If you’ve got an Masters, you are among less than 9% of the US population. That’s a Master’s Degree in *anything*. If you’ve got an MFA in one of the theater arts, please know that you are among a very small, very select group.

So don’t tell me that your years at NYU were a trial by fire. Mac, Jordana and I wrote and produced a musical that went up at a 350 seat house and on opening night, we were painfully aware that we HATED the show – THAT’S a trial by fire. It was our money, our writing, our professional reputation on the line. What you got, when you were getting your MFA, was a really safe environment to practice, and it probably had a lot to do with why you write so well now.

I’m not saying you were coddled. I’m saying you were supported. There is nothing wrong with that, and the sooner we give up on the bootstrap-bullshit, and work to support the generation below us, the sooner our theater will re-awaken into it’s rightful relevance. We need to get better, and that means we have to GIVE UP talking about how hard it is to achieve what we’ve achieved and start working on making it easier for everyone to do even better than us.

A confession – My parents got divorced in 1985. Before that, I had changed schools almost every year, except for a two year stint at Norfolk Academy, for 7th and 8th grade. That was the only private school I ever went to. When my parents split up, my dad disappeared and my mom had a mini-nervous breakdown, and within a year we were living in a one bedroom apartment behind a motel in Morristown New Jersey, where I began failing out of school.

I eventually ended up in Los Angeles, dropping out of high school and going to community college, where they will accept you if you are over 18. My SAT scores were high enough that after three years I was accepted to the University of Iowa. I transferred to the University of North Carolina, where I failed out almost instantly.

When I talk about the “rich kids”, I’m talking about the kids who’s parents own their homes instead of renting. I’m talking about the kids who each have their own bedroom, instead of sharing the fold out couch in their living room. And when I talk about the kids who had a leg up, I include myself, because even the desperation of our situation couldn’t take away the fact that both of my parents had advanced degrees from college, and my extended family always had money, and I was white and male. The very reason I had such high SAT scores was because I was born with a leg up, my family *spoke the language* of the SATs at home, and our culture won’t let someone like me fail.
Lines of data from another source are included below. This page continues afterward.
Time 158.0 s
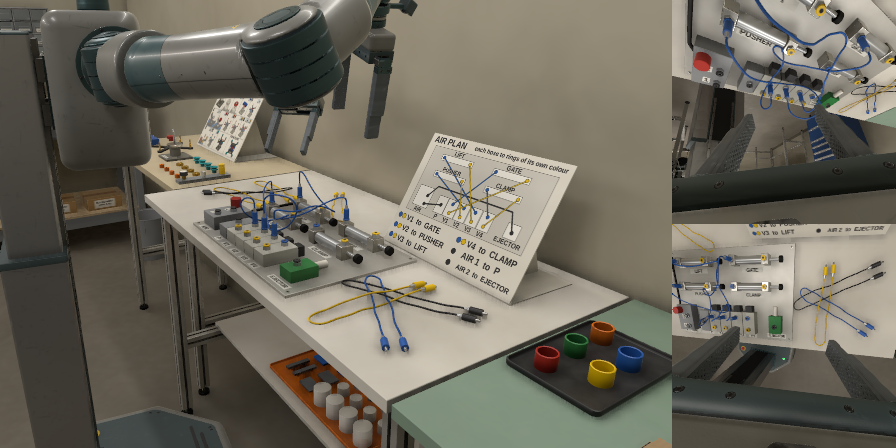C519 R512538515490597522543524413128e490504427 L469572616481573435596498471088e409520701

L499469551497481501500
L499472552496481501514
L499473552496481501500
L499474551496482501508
For the three years that I went to community college, my friends there liked me a lot, except for the fact that they assumed I was a pathological liar. Because it’s impossible for someone who’s dad was a symphony conductor, who’d lived in Europe, who spent his spare time reading books instead of getting a second job, it was impossible for that person to end up at a community college.
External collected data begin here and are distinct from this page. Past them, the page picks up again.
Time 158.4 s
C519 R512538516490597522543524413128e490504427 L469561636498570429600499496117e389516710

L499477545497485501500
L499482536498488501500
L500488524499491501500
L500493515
So, let’s stop pretending that we’re all soldiers with muddy boots here, and let’s stop pretending that the MFA isn’t a fast-track to success. Yes, you still have to be good, but your MFA has given you far more than just training. It has given you support and an opportunity for exposure. Those of us without them will catch up, and, if our shows are better, then that will eventually be recognized, but its absurd to claim that your success is purely based on your labor.

It has been said that George Bush was born on third and thought he hit a triple. It’s an apt metaphor because it’s still his responsibility to score the run and he never did. Those of us born on first or second, we still have t
o score the run as well. But none of us, especially those born on third, should be claiming to be a great hitter. We need to let all of that go, and start running.